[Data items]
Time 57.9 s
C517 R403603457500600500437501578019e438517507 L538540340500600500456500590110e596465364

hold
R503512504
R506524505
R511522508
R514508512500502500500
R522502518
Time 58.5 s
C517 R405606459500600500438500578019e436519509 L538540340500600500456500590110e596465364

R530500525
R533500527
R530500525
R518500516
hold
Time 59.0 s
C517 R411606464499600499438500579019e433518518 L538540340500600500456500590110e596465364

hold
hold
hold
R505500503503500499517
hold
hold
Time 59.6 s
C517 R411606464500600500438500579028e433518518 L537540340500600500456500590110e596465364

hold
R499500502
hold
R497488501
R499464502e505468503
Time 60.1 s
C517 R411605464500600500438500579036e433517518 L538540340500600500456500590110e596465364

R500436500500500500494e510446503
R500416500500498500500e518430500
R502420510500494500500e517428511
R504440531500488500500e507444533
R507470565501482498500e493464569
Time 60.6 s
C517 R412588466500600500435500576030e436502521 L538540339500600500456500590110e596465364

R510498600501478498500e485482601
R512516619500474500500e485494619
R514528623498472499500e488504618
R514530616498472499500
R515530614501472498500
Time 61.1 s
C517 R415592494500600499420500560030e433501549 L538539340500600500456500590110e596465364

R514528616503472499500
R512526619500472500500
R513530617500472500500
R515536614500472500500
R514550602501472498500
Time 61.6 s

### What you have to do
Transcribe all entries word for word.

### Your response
Time 57.9 s
C517 R403603457500600500437501578019e438517507 L538540340500600500456500590110e596465364

hold
R503512504
R506524505
R511522508
R514508512500502500500
R522502518
Time 58.5 s
C517 R405606459500600500438500578019e436519509 L538540340500600500456500590110e596465364

R530500525
R533500527
R530500525
R518500516
hold
Time 59.0 s
C517 R411606464499600499438500579019e433518518 L538540340500600500456500590110e596465364

hold
hold
hold
R505500503503500499517
hold
hold
Time 59.6 s
C517 R411606464500600500438500579028e433518518 L537540340500600500456500590110e596465364

hold
R499500502
hold
R497488501
R499464502e505468503
Time 60.1 s
C517 R411605464500600500438500579036e433517518 L538540340500600500456500590110e596465364

R500436500500500500494e510446503
R500416500500498500500e518430500
R502420510500494500500e517428511
R504440531500488500500e507444533
R507470565501482498500e493464569
Time 60.6 s
C517 R412588466500600500435500576030e436502521 L538540339500600500456500590110e596465364

R510498600501478498500e485482601
R512516619500474500500e485494619
R514528623498472499500e488504618
R514530616498472499500
R515530614501472498500
Time 61.1 s
C517 R415592494500600499420500560030e433501549 L538539340500600500456500590110e596465364

R514528616503472499500
R512526619500472500500
R513530617500472500500
R515536614500472500500
R514550602501472498500
Time 61.6 s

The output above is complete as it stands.